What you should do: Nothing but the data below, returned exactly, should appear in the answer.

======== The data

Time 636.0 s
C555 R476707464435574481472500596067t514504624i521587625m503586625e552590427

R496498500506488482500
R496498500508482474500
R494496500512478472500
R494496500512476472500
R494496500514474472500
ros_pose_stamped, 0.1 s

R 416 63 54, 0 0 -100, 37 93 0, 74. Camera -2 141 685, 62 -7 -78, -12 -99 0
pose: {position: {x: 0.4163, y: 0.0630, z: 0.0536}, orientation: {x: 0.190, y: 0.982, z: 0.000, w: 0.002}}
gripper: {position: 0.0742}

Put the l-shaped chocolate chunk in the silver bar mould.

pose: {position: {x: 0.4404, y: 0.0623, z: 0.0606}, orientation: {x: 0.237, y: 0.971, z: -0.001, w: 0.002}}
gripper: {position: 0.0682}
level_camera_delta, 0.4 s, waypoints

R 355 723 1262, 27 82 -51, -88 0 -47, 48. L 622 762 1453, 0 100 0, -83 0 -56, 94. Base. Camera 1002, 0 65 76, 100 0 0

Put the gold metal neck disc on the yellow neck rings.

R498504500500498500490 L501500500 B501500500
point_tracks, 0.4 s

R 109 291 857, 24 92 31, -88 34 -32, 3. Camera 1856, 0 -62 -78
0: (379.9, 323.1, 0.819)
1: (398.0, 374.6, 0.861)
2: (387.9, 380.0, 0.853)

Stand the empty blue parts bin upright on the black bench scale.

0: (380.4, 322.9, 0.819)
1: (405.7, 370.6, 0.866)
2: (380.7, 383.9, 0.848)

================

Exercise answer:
Time 636.0 s
C555 R476707464435574481472500596067t514504624i521587625m503586625e552590427

R496498500506488482500
R496498500508482474500
R494496500512478472500
R494496500512476472500
R494496500514474472500
ros_pose_stamped, 0.1 s

R 416 63 54, 0 0 -100, 37 93 0, 74. Camera -2 141 685, 62 -7 -78, -12 -99 0
pose: {position: {x: 0.4163, y: 0.0630, z: 0.0536}, orientation: {x: 0.190, y: 0.982, z: 0.000, w: 0.002}}
gripper: {position: 0.0742}

Put the l-shaped chocolate chunk in the silver bar mould.

pose: {position: {x: 0.4404, y: 0.0623, z: 0.0606}, orientation: {x: 0.237, y: 0.971, z: -0.001, w: 0.002}}
gripper: {position: 0.0682}
level_camera_delta, 0.4 s, waypoints

R 355 723 1262, 27 82 -51, -88 0 -47, 48. L 622 762 1453, 0 100 0, -83 0 -56, 94. Base. Camera 1002, 0 65 76, 100 0 0

Put the gold metal neck disc on the yellow neck rings.

R498504500500498500490 L501500500 B501500500
point_tracks, 0.4 s

R 109 291 857, 24 92 31, -88 34 -32, 3. Camera 1856, 0 -62 -78
0: (379.9, 323.1, 0.819)
1: (398.0, 374.6, 0.861)
2: (387.9, 380.0, 0.853)

Stand the empty blue parts bin upright on the black bench scale.

0: (380.4, 322.9, 0.819)
1: (405.7, 370.6, 0.866)
2: (380.7, 383.9, 0.848)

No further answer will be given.